You are viewing a plain text version of this content. The canonical link for it is here.
Posted to issues@spark.apache.org by "Erik Krogen (Jira)" <ji...@apache.org> on 2022/08/24 00:10:00 UTC
[jira] [Created] (SPARK-40199) Spark throws NPE without useful message when NULL value appears in non-null schema

Erik Krogen created SPARK-40199:
-----------------------------------

             Summary: Spark throws NPE without useful message when NULL value appears in non-null schema
                 Key: SPARK-40199
                 URL: https://issues.apache.org/jira/browse/SPARK-40199
             Project: Spark
          Issue Type: Improvement
          Components: SQL
    Affects Versions: 3.2.2
            Reporter: Erik Krogen


Currently in some cases, if Spark encounters a NULL value where the schema indicates that the column/field should be non-null, it will throw a {{NullPointerException}} with no message and thus no way to debug further. This can happen, for example, if you have a UDF which is erroneously marked as {{asNonNullable()}}, or if you read input data where the actual values don't match the schema (which could happen e.g. with Avro if the reader provides a schema declaring non-null although the data was written with null values).

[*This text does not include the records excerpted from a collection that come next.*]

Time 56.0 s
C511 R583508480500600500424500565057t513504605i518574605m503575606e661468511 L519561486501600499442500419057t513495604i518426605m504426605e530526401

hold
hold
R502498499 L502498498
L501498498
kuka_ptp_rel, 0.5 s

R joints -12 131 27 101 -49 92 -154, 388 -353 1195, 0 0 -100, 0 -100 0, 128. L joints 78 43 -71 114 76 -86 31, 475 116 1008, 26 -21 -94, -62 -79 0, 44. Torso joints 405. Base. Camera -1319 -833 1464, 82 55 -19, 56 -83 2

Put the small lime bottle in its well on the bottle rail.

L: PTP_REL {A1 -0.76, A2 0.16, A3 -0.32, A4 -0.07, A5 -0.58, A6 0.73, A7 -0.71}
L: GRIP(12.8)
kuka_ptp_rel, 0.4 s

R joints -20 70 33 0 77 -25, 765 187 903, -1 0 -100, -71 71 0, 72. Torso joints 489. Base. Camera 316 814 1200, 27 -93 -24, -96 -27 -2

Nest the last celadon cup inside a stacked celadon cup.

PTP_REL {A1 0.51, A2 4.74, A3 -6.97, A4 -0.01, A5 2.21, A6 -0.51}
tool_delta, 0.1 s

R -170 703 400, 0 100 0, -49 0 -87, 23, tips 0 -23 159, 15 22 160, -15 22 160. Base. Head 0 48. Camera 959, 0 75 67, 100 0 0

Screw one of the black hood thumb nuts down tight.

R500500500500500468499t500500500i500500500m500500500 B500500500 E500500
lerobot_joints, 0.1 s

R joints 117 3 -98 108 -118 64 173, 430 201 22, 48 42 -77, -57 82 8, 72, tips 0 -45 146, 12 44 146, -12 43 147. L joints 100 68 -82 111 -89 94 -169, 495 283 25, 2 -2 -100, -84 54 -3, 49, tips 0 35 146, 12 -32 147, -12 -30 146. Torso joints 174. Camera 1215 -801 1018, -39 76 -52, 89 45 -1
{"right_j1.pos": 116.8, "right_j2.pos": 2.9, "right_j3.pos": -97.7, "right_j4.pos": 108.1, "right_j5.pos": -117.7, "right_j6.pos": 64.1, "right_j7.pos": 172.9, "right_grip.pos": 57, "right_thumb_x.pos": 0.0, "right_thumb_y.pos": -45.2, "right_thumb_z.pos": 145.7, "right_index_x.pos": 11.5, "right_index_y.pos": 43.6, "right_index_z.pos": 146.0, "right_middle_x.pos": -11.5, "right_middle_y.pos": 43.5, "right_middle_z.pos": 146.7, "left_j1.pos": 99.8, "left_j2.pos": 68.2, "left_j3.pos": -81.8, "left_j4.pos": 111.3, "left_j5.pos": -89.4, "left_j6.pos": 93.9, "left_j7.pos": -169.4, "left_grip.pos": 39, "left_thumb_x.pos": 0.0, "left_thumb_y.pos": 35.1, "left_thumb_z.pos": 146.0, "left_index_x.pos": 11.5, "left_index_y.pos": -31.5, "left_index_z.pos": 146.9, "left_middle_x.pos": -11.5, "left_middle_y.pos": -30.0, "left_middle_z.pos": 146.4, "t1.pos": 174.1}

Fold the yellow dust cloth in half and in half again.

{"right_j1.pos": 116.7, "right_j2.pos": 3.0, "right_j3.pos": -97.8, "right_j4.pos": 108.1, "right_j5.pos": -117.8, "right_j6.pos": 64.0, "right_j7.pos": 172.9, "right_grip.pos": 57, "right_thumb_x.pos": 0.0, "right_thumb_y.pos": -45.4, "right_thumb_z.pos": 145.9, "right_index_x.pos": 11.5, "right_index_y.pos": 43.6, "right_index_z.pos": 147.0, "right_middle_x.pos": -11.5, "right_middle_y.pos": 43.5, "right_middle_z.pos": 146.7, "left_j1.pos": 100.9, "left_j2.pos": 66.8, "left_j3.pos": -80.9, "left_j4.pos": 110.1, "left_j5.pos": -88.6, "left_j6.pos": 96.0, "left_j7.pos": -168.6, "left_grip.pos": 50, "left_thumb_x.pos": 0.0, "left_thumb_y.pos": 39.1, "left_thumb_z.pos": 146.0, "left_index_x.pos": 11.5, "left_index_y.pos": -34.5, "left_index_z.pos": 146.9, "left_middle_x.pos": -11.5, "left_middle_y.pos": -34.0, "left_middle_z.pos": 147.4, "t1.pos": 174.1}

As an example of how to reproduce:
{code:scala}
    val badUDF = spark.udf.register[String, Int]("bad_udf", in => null).asNonNullable()
    Seq(1, 2).toDF("c1").select(badUDF($"c1")).collect()
{code}

This throws an exception like:
{code}
Driver stacktrace:
org.apache.spark.SparkException: Job aborted due to stage failure: Task 1 in stage 0.0 failed 1 times, most recent failure: Lost task 1.0 in stage 0.0 (TID 1) (xxxxxxxxxx executor driver): java.lang.NullPointerException
	at org.apache.spark.sql.catalyst.expressions.codegen.UnsafeWriter.write(UnsafeWriter.java:110)
	at org.apache.spark.sql.catalyst.expressions.GeneratedClass$GeneratedIteratorForCodegenStage1.processNext(Unknown Source)
	at org.apache.spark.sql.execution.BufferedRowIterator.hasNext(BufferedRowIterator.java:43)
	at org.apache.spark.sql.execution.WholeStageCodegenExec$$anon$1.hasNext(WholeStageCodegenExec.scala:760)
	at org.apache.spark.sql.execution.SparkPlan.$anonfun$getByteArrayRdd$1(SparkPlan.scala:364)
	at org.apache.spark.rdd.RDD.$anonfun$mapPartitionsInternal$2(RDD.scala:890)
	at org.apache.spark.rdd.RDD.$anonfun$mapPartitionsInternal$2$adapted(RDD.scala:890)
	at org.apache.spark.rdd.MapPartitionsRDD.compute(MapPartitionsRDD.scala:52)
	at org.apache.spark.rdd.RDD.computeOrReadCheckpoint(RDD.scala:365)
	at org.apache.spark.rdd.RDD.iterator(RDD.scala:329)
	at org.apache.spark.scheduler.ResultTask.runTask(ResultTask.scala:92)
	at org.apache.spark.scheduler.Task.run(Task.scala:139)
	at org.apache.spark.executor.Executor$TaskRunner.$anonfun$run$3(Executor.scala:548)
	at org.apache.spark.util.Utils$.tryWithSafeFinally(Utils.scala:1490)
	at org.apache.spark.executor.Executor$TaskRunner.run(Executor.scala:551)
	at java.util.concurrent.ThreadPoolExecutor.runWorker(ThreadPoolExecutor.java:1149)
	at java.util.concurrent.ThreadPoolExecutor$Worker.run(ThreadPoolExecutor.java:624)
	at java.lang.Thread.run(Thread.java:748)
{code}

As a user, it is very confusing -- it looks like there is a bug in Spark. We have had many users report such problems, and though we can guide them to a schema-data mismatch, there is no indication of what field might contain the bad values, so a laborious data exploration process is required to find and remedy it.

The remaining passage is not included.